To run the project you should ue jupyter notebooks. A number of Python libraries are required, including Numpy, Padas, Matplotlib, Seaborn and various models and functions from sklearn.

Project Motivation

I carried out this project for an assignment in the Udacity Nanodegree program. The objective was to pick a data set and analyse it to answer three defined business questions. I decided to use the suggested airbnb dataset containing listings for Seattle (in 2016).

The three business questions I aim to answer are:

Concerning airbnb rental listings in Seattle (as of April 2016)

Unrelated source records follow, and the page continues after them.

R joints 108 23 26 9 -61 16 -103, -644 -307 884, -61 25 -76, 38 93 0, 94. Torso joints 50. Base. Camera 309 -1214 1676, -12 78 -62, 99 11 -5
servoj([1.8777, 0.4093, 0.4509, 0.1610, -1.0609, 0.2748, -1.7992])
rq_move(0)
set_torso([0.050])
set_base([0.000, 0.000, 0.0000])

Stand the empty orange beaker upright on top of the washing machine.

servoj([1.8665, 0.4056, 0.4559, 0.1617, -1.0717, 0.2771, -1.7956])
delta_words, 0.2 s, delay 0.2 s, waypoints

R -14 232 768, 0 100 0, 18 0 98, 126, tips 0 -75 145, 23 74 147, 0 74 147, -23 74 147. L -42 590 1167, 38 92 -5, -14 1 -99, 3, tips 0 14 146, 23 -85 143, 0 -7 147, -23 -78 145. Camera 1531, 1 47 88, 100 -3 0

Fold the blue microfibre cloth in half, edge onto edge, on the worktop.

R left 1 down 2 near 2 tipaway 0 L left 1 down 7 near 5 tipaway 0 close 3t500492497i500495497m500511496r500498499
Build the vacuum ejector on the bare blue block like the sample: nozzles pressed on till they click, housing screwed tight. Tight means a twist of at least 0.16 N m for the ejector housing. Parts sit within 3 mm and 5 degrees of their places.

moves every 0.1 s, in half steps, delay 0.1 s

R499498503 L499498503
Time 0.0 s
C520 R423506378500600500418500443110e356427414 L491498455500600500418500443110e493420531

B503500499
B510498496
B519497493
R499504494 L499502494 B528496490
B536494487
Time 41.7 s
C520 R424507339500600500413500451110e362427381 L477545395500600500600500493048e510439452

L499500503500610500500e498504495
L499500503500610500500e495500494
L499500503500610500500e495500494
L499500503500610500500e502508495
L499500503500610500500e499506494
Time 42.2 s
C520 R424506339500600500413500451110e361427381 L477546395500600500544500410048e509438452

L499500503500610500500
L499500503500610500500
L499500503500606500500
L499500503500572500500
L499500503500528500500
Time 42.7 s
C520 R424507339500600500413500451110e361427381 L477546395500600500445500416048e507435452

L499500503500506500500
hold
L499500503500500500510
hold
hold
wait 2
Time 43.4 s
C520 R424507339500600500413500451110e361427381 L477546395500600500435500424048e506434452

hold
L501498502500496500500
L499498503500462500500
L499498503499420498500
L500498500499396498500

  1. How does the neighbourhood of the property affect the price?
  2. How does the property type affect the price?
  3. How effectively can I predict the price of a listing using a machine learning model?

File Descriptions

  • Seattle_airbnb.ipynb : Jupyter notebook containing my analysis
  • calendar.csv : availability of each listing per day
  • listings.csv: full descriptions of properties listed for rental on airbnb
  • reviews.csv: reviews for each listing

The three csv data files were sourced from Kaggle https://www.kaggle.com/airbnb/seattle/data. More detail can be sourced there.

Interacting With The Project

The Notebook is self-contained, provided you have Python and Jupyter notebooks you should be able to load the ipynb file and run all cells. The data files need to be saved in a "Seattle" sub-folder for the import commands to work.

The Process

Business Understanding

The analysis aims to explore the Seattle airbnb data to try and gain insights into what affects the price of a listing. Three specicic questions the analysis aims to address are:

Concerning airbnb rental listings in Seattle (as of April 2016)

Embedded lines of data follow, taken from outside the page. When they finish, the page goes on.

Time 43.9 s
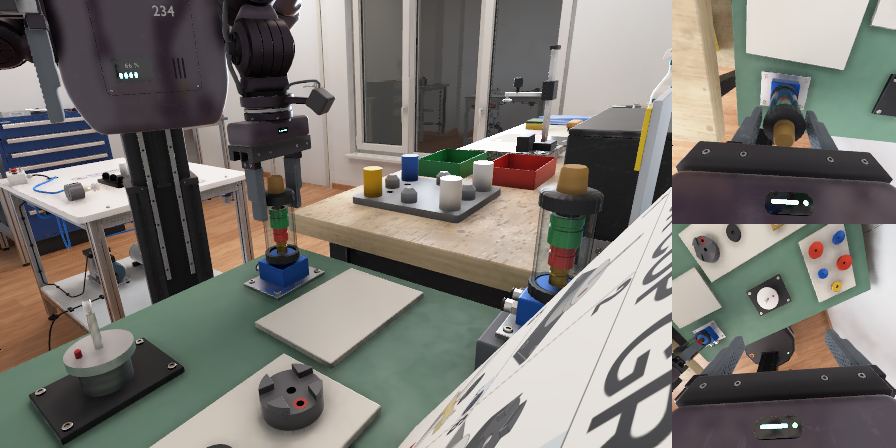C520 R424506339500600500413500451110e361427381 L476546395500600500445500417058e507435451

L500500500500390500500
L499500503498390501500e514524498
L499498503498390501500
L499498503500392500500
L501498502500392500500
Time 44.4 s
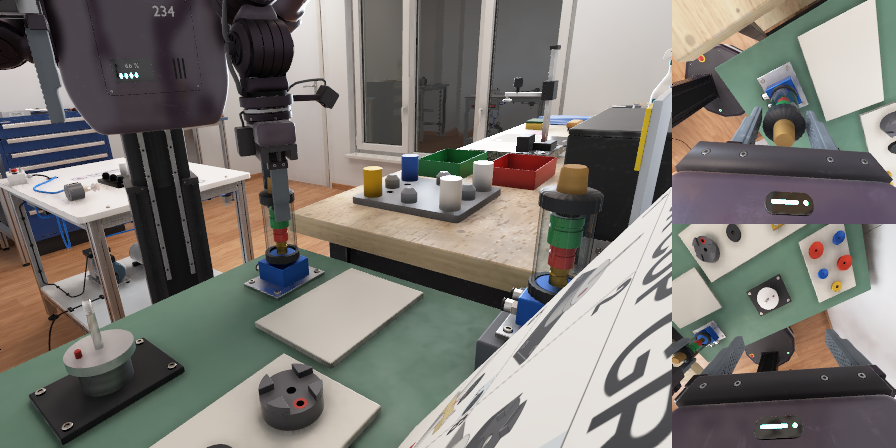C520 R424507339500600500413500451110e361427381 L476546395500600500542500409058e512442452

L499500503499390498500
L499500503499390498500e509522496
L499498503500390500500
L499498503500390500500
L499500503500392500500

  1. How does the neighbourhood of the property affect the price?
  2. How does the property type affect the price?
  3. How effectively can I predict the price of a listing using a machine learning model?

Data Understanding

The are three data files, calendar, reviews and listings. Although I inspect them all, ultimately my analysis uses the listings data. The listings data contains 3,818 rows; each representings a property listed for rental in Seattle (as of 1st April 2016). There are 92 seperate columns, including the price.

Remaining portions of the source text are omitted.